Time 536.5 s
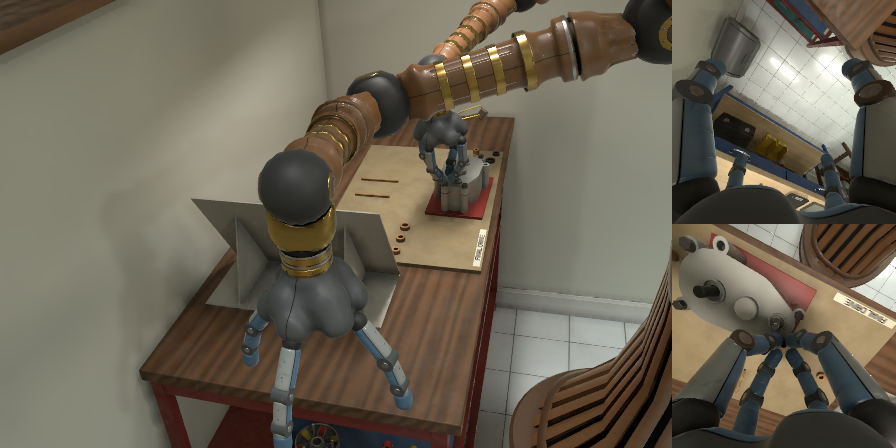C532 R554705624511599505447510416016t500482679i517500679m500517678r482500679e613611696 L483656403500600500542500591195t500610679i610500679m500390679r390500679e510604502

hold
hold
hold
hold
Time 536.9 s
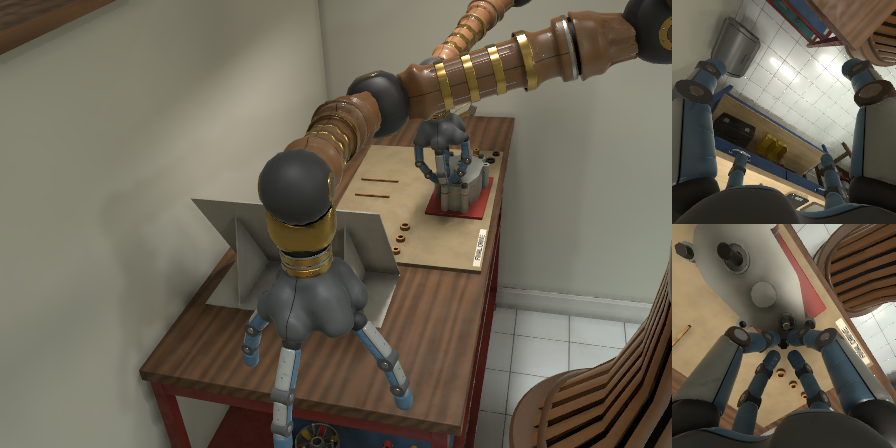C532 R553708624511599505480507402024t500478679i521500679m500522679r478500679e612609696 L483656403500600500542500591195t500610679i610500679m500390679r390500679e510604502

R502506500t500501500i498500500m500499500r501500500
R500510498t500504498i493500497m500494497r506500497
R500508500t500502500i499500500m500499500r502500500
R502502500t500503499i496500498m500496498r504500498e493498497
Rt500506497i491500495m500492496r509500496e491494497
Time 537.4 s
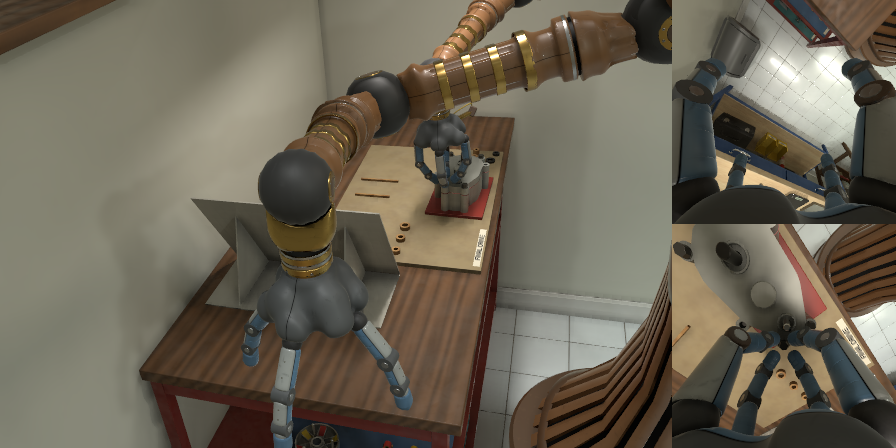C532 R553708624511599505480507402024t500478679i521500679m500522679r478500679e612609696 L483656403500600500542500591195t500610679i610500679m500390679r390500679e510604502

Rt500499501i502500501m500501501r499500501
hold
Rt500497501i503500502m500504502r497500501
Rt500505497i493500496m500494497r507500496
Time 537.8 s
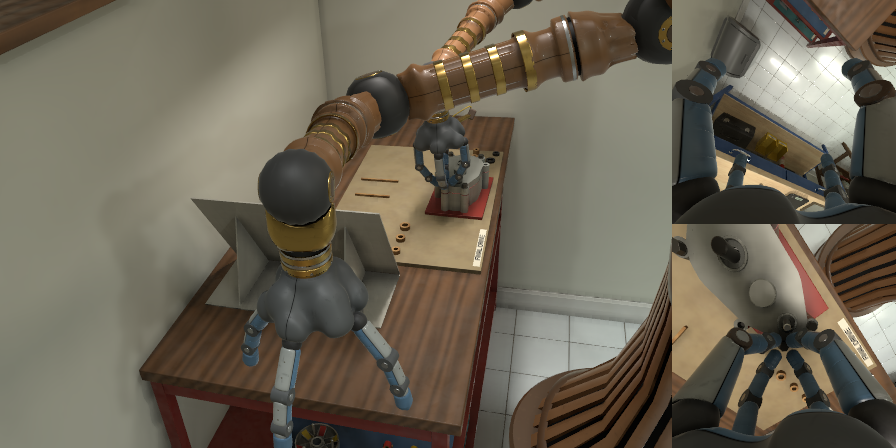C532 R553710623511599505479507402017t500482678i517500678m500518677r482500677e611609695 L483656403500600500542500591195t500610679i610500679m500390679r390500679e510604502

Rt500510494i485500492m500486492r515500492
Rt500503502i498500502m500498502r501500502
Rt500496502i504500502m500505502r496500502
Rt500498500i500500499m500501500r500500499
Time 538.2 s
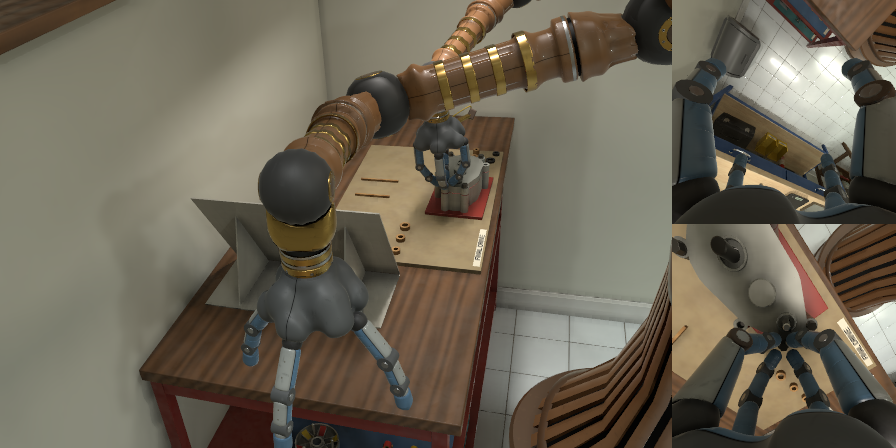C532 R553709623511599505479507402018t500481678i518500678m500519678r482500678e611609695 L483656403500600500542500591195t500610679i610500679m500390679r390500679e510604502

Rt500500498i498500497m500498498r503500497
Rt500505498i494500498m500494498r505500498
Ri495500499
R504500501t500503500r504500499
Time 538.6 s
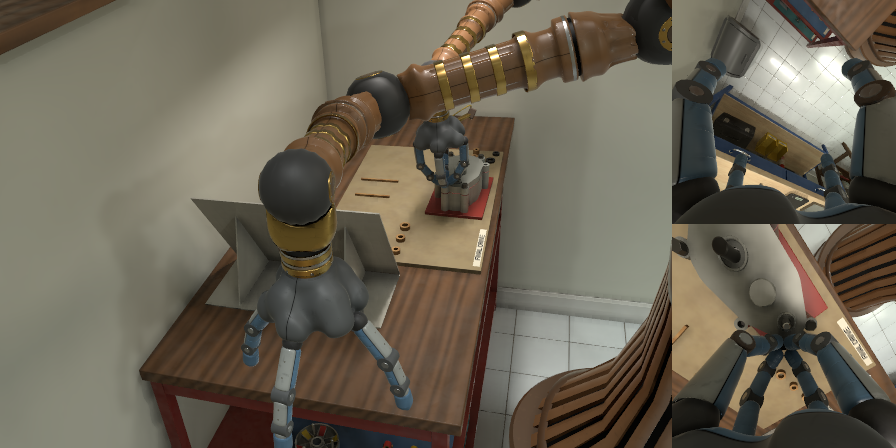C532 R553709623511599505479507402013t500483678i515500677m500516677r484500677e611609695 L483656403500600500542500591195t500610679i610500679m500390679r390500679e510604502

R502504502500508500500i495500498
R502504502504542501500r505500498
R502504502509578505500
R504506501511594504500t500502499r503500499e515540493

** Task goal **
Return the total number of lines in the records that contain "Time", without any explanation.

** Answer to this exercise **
6